You have a simple todoReducer that adds a new todo to the list of todos in your state, updates a particular todo, or deletes a particular todo from your state. This is a common implementation of reducers in a React-Redux app. If at any point you want to add a new todo, you can dispatch an action that looks something like this.

      dispatch({
	type: 'ADD_TODO',
	payload:{
		newTodo:{
			id: 3,
			name: 'Make a new todo list',
			status: 'Pending'
		}
	}
})
    

Similarly, to update the above todo, dispatch an action like this.

      dispatch({
	type: 'UPDATE_TODO',
	payload:{
		newTodo:{
			id: 3,
			name: 'Make a new todo list',
			status: 'Completed'
		}
	}
})
    

Thus, actions in the case of a general reducer look like {type: 'DELETE_TODO', payload: {...}} . Using polymorphism, can make this much simpler and more flexible. Instead of having a switch case on every action type in your reducer, you can create a polymorphic reducer that simply calls a handler property on your action and passes the state and payload properties to it. Thus, the above reducer becomes:

      export default function todoReducer(state = initState, action) {
    return action.handler(state, action.payload);
}
    

And your actions would look like

      { 
    handler: ADD_TODO, 
    payload: newTodo:{...}
}
    

And then you can create a function that does the required computation based on the handler and returns the result that, in turn, your reducer returns. This makes your reducer polymorphic in the sense that it returns a single instance that does different things based on the handler property attached to it. You can follow the same pattern for any kind of action by attaching the action type inside the handler property.

Action Bubbling in Redux

Actions are dispatched from a component to fire a reducer that modifies or updates the state. Just like events are bubbled from child element to parent element in JavaScript, action bubbling can find a use case when a child component fires an action to modify a state and you need to do the same with the parent component to use that modified state. However, when you break down this use case, it seems that the relevant information is what actually needs to bubble through your component tree in a bottom-up manner rather than the action itself. Consider the following component subtree in a React-Redux app.

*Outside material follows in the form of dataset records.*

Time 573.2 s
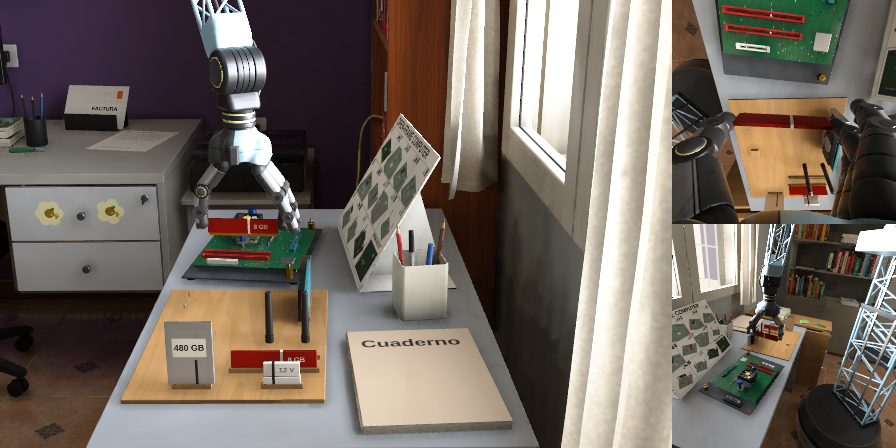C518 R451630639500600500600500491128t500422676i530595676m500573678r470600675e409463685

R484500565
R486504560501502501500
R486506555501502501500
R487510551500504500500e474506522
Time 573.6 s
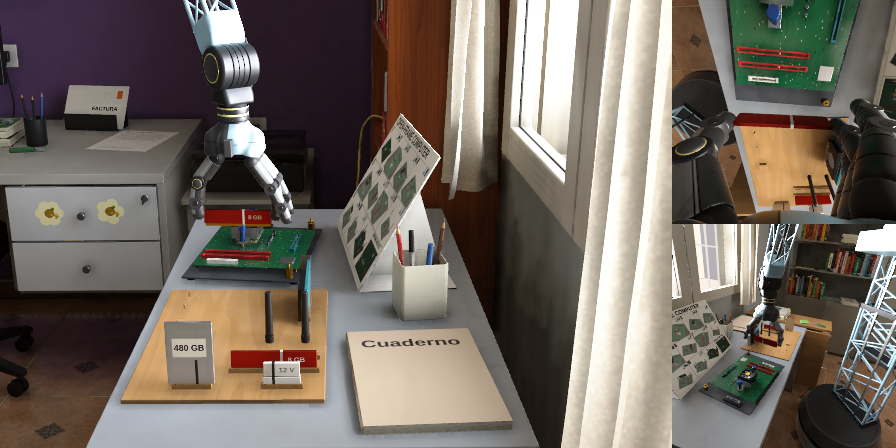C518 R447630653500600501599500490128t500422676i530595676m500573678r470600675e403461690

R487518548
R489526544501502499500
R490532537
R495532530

      export const ParentComponent =()=>{
	return(
		<ChildComponent/>
	)
}
    

The component tree is composed of two components, a ParentComponent and a ChildComponent rendered inside the ParentComponent. If the ChildComponent on dispatching an action can modify the state, ParentComponent can use that modified state directly from your Redux store. It's important to note that the state referred to here is not props passed down to your child component. Dispatching actions to modify state in a global store, in essence, bubbles information through the tree, top-down fashion, bottom-up fashion, and so on. Thus you can implement action bubbling by bubbling information through actions and updating the global store where the modified state can be used by any component in the component tree.

Conclusion

It's important to note that polymorphism is already implemented in Redux reducers to some extent as a single reducer is meant to perform different tasks on the basis of the action passed. The example demonstrated here of creating a polymorphic reducer may not lead to a better approach for small apps having simple actions, and at times it may not be necessary at all. Similarly, as action bubbling is not native to Redux, using the global store to mimic that concept is much better than implementing it from scratch. The ideal implementation might direct away from Redux's own in-built methodology that gives you powerful abilities to write functional, clean, and structured code.